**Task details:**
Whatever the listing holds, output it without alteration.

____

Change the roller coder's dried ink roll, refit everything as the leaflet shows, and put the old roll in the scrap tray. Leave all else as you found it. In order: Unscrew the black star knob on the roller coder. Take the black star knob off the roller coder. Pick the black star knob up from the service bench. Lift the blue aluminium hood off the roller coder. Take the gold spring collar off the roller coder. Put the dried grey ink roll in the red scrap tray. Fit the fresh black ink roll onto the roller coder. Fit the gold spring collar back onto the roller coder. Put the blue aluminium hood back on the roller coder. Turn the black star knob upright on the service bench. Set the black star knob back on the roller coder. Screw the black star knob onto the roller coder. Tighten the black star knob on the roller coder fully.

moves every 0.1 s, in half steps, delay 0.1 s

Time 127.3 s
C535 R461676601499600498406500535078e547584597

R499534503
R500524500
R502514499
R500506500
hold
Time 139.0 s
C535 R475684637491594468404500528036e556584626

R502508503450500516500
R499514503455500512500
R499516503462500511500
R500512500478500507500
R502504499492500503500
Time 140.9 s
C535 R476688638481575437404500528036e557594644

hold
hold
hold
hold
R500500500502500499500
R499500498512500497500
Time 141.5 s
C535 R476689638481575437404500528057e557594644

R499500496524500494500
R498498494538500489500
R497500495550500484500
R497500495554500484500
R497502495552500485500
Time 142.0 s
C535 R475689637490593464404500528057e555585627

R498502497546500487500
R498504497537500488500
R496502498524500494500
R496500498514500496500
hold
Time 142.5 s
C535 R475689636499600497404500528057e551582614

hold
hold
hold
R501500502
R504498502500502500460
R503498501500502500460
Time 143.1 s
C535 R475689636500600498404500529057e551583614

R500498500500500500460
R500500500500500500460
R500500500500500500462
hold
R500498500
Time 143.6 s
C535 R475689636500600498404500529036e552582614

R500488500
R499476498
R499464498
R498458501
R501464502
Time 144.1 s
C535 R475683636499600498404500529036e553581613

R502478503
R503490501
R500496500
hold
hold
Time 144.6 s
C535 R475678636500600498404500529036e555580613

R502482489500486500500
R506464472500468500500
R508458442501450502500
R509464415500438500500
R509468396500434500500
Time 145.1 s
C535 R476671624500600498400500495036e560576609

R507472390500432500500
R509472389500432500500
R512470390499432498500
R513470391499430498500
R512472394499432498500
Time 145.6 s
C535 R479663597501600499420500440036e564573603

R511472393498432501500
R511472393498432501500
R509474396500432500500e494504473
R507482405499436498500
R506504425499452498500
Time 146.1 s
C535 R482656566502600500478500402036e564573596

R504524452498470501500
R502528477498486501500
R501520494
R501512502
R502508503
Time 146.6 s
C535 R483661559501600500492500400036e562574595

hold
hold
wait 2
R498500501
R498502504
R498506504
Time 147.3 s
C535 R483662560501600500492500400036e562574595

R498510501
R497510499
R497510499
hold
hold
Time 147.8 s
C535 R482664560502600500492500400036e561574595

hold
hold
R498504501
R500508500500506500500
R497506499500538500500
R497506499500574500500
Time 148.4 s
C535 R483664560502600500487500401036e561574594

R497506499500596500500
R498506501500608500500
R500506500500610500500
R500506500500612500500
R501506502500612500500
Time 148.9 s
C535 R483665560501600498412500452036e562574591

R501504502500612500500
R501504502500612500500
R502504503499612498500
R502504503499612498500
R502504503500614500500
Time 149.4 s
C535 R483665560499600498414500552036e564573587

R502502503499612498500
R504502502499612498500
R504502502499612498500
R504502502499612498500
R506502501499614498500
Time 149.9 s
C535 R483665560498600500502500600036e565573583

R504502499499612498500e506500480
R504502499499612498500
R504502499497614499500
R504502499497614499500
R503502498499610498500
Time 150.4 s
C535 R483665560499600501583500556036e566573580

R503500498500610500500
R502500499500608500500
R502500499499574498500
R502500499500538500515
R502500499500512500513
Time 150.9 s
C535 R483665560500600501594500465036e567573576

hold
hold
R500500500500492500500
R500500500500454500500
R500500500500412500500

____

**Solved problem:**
Change the roller coder's dried ink roll, refit everything as the leaflet shows, and put the old roll in the scrap tray. Leave all else as you found it. In order: Unscrew the black star knob on the roller coder. Take the black star knob off the roller coder. Pick the black star knob up from the service bench. Lift the blue aluminium hood off the roller coder. Take the gold spring collar off the roller coder. Put the dried grey ink roll in the red scrap tray. Fit the fresh black ink roll onto the roller coder. Fit the gold spring collar back onto the roller coder. Put the blue aluminium hood back on the roller coder. Turn the black star knob upright on the service bench. Set the black star knob back on the roller coder. Screw the black star knob onto the roller coder. Tighten the black star knob on the roller coder fully.

moves every 0.1 s, in half steps, delay 0.1 s

Time 127.3 s
C535 R461676601499600498406500535078e547584597

R499534503
R500524500
R502514499
R500506500
hold
Time 139.0 s
C535 R475684637491594468404500528036e556584626

R502508503450500516500
R499514503455500512500
R499516503462500511500
R500512500478500507500
R502504499492500503500
Time 140.9 s
C535 R476688638481575437404500528036e557594644

hold
hold
hold
hold
R500500500502500499500
R499500498512500497500
Time 141.5 s
C535 R476689638481575437404500528057e557594644

R499500496524500494500
R498498494538500489500
R497500495550500484500
R497500495554500484500
R497502495552500485500
Time 142.0 s
C535 R475689637490593464404500528057e555585627

R498502497546500487500
R498504497537500488500
R496502498524500494500
R496500498514500496500
hold
Time 142.5 s
C535 R475689636499600497404500528057e551582614

hold
hold
hold
R501500502
R504498502500502500460
R503498501500502500460
Time 143.1 s
C535 R475689636500600498404500529057e551583614

R500498500500500500460
R500500500500500500460
R500500500500500500462
hold
R500498500
Time 143.6 s
C535 R475689636500600498404500529036e552582614

R500488500
R499476498
R499464498
R498458501
R501464502
Time 144.1 s
C535 R475683636499600498404500529036e553581613

R502478503
R503490501
R500496500
hold
hold
Time 144.6 s
C535 R475678636500600498404500529036e555580613

R502482489500486500500
R506464472500468500500
R508458442501450502500
R509464415500438500500
R509468396500434500500
Time 145.1 s
C535 R476671624500600498400500495036e560576609

R507472390500432500500
R509472389500432500500
R512470390499432498500
R513470391499430498500
R512472394499432498500
Time 145.6 s
C535 R479663597501600499420500440036e564573603

R511472393498432501500
R511472393498432501500
R509474396500432500500e494504473
R507482405499436498500
R506504425499452498500
Time 146.1 s
C535 R482656566502600500478500402036e564573596

R504524452498470501500
R502528477498486501500
R501520494
R501512502
R502508503
Time 146.6 s
C535 R483661559501600500492500400036e562574595

hold
hold
wait 2
R498500501
R498502504
R498506504
Time 147.3 s
C535 R483662560501600500492500400036e562574595

R498510501
R497510499
R497510499
hold
hold
Time 147.8 s
C535 R482664560502600500492500400036e561574595

hold
hold
R498504501
R500508500500506500500
R497506499500538500500
R497506499500574500500
Time 148.4 s
C535 R483664560502600500487500401036e561574594

R497506499500596500500
R498506501500608500500
R500506500500610500500
R500506500500612500500
R501506502500612500500
Time 148.9 s
C535 R483665560501600498412500452036e562574591

R501504502500612500500
R501504502500612500500
R502504503499612498500
R502504503499612498500
R502504503500614500500
Time 149.4 s
C535 R483665560499600498414500552036e564573587

R502502503499612498500
R504502502499612498500
R504502502499612498500
R504502502499612498500
R506502501499614498500
Time 149.9 s
C535 R483665560498600500502500600036e565573583

R504502499499612498500e506500480
R504502499499612498500
R504502499497614499500
R504502499497614499500
R503502498499610498500
Time 150.4 s
C535 R483665560499600501583500556036e566573580

R503500498500610500500
R502500499500608500500
R502500499499574498500
R502500499500538500515
R502500499500512500513
Time 150.9 s
C535 R483665560500600501594500465036e567573576

hold
hold
R500500500500492500500
R500500500500454500500
R500500500500412500500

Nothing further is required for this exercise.